Les Pouilles #1 parco del Gargano

parco del gargano

Que fait un assistant de langue a qui on donne une semaine de vacances pour Pâques ? Il prend ses cliques, ses claques, et il part dans les Pouilles bien sûr !

Une petite et vaillante Dacia, cinq jeunes gens fringants, cinq jours et un objectif : parcourir les Pouilles, le talon de la botte italienne !

Première étape, le parc naturel du Gargano : vous voyez cette petite protubérance qui forme une sorte d’éperon ? C’est là !

Après avoir pas mal galéré à nous orienter à travers la Campanie (faut-il rappeler les 10 commandements de la conduite en Italie ?), nous arrivons enfin dans le Gargano. Le soleil brille, nous traversons des forêts d’oliviers, on fonce à la plage ! Peu après avoir dépassé Mattinata, on trouve un petit sentier qui serpente vers la mer. En avril les campings sont fermés, la zone est un peu morte, des chiens coursent la voiture, mais on finit par arriver à une plage publique où quelques pêcheurs sont au travail.

 

 

L’eau est glaciale, pourtant la mer m’appelle : impossible de résister, je me jette dans une flotte à 13°. Je suis un vikiiiiiing ! Tout le monde se baigne pendant environ 3 minutes et on pique nique en séchant au soleil.

Tente avec vue

 

Cette nuit, nous dormons sous la tente ! Comme les campings sont fermés hors saison, nous avons décidé de braver un interdit et de faire du camping sauvage. Bien entendu, nous sommes hyper respectueux du champ d’olivier à flanc de montagne qui a la gentillesse de nous accueillir : aucun papier, aucune poubelle, rien que nos tentes posées le temps d’une nuit et démontées au matin.

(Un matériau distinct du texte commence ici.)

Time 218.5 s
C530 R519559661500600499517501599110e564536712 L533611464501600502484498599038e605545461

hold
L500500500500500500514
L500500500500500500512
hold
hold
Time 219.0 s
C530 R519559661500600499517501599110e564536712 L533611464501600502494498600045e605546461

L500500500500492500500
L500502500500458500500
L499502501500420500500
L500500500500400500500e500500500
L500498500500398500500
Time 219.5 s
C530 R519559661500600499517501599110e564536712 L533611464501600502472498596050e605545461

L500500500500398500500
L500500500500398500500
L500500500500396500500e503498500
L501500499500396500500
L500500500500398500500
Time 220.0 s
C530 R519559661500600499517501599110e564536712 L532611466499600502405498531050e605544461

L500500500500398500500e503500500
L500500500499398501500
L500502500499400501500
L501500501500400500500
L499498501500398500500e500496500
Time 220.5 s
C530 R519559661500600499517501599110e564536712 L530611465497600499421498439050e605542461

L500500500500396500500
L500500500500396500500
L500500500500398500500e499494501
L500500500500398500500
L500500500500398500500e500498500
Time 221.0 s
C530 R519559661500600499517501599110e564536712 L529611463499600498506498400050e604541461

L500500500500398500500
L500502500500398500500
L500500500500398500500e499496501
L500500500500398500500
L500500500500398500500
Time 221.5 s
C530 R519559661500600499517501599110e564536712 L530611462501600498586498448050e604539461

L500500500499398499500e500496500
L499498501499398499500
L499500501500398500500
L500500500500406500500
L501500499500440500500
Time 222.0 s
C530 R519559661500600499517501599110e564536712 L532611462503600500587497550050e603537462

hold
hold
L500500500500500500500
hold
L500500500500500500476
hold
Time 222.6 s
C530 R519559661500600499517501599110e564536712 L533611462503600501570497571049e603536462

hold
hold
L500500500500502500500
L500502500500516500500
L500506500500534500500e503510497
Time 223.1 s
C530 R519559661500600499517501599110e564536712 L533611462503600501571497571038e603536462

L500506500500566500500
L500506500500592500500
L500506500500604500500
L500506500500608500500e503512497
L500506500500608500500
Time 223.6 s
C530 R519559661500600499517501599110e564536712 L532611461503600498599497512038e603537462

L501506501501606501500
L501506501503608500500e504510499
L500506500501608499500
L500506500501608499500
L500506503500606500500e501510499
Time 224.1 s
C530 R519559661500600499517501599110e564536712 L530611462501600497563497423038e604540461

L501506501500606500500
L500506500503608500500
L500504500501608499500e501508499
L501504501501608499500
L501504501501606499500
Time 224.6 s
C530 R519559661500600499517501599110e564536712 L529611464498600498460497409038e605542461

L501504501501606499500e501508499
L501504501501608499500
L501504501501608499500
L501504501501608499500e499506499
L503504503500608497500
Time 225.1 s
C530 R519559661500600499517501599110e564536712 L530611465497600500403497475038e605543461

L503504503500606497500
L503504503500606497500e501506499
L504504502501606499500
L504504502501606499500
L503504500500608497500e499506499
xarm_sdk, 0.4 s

La vue sur la mer et le soleil couchant est incroyable, et son coût terrible : transie de froid, j’ai l’impression d’attendre le matin plutôt que de dormir réellement.

Vieste lave plus blanc

Le lendemain, après une séance d’étirement et de yoga face à la mer, on lève le camp et on repart pour Vieste, un splendide village tout blanc sur la côte.
Le long de la route litoranea, la mer déchaînée s’écrase sur les roches multicolores des plages et des falaises. Le panorama est spectaculaire, on ne regrette pas un instant le soleil d’hier.

 

Arrivés dans la petite ville, on se gare près du port sur un parking gratuit un peu excentré mais qui nous permet de tomber par hasard sur un marché où l’on s’approvisionne en caciocavallo, un fromage salé typique des Pouilles.
La petite ville est déserte, les maisons blanches ont fermé leurs volets. Nous déambulons dans les ruelles : tous les 100 mètres, on tombe sur une mer qui se colore d’un milliers de nuances de bleu, aidée par le ciel qui projette l’ombre des nuages sur l’immensité de l’horizon. Ouais, c’est poétique.
Accrochés à la roche, de drôles de bestioles faites de bois et de fil : les trabucco, une technique de pêche ancestrale pour attraper les poissons même au pied des falaises inaccessibles.

 

 

 

 

 

 

Avant de reprendre la route, nous mangeons un bon plat d’orecchiette, les pâtes des pouilles (on en reparle plus en détail très bientôt). Prochaine étape : Bari !
A suivre sur le blog : Bari et la rue des orecchiette, la vallée des Trullis, drôles de maisons en forme de sein, Lecce la magnifique, une virée dans le Salento à Torre dell’Orso et à la grotte de la poesia.

Infos pratiques sur le Gargano :

Se déplacer :
Nous étions en voiture, parfait hors saison. Personne sur la route, facile de trouver des places de parking gratuites (bon il faut chercher un peu bien sûr).  
A savoir : le Gargano est peuplé de nombreux animaux sauvages, il est tout à fait possible de se retrouver nez-à-nez avec une famille entière de cochons, ou encore, au détour d’un virage, avec un énorme taureau ! Magique mais aussi un peu dangereux !
Le train permet également de se déplacer entre les différents petits villages du parc.

Se renseigner :
De nombreux sentiers s’offrent au randonneur, encore faut-il les trouver ! Gargano Experience, dont l’office se trouve à Manfredonia, propose des itinéraires ou encore des excursions avec guide. Malheureusement, nous n’avons pas eu le temps de randonner, j’espère revenir passer au moins une semaine dans la région pour mieux la découvrir.
A Vieste, un point d’info sur le port (très bien indiqué) vous fournira cartes et autres documents.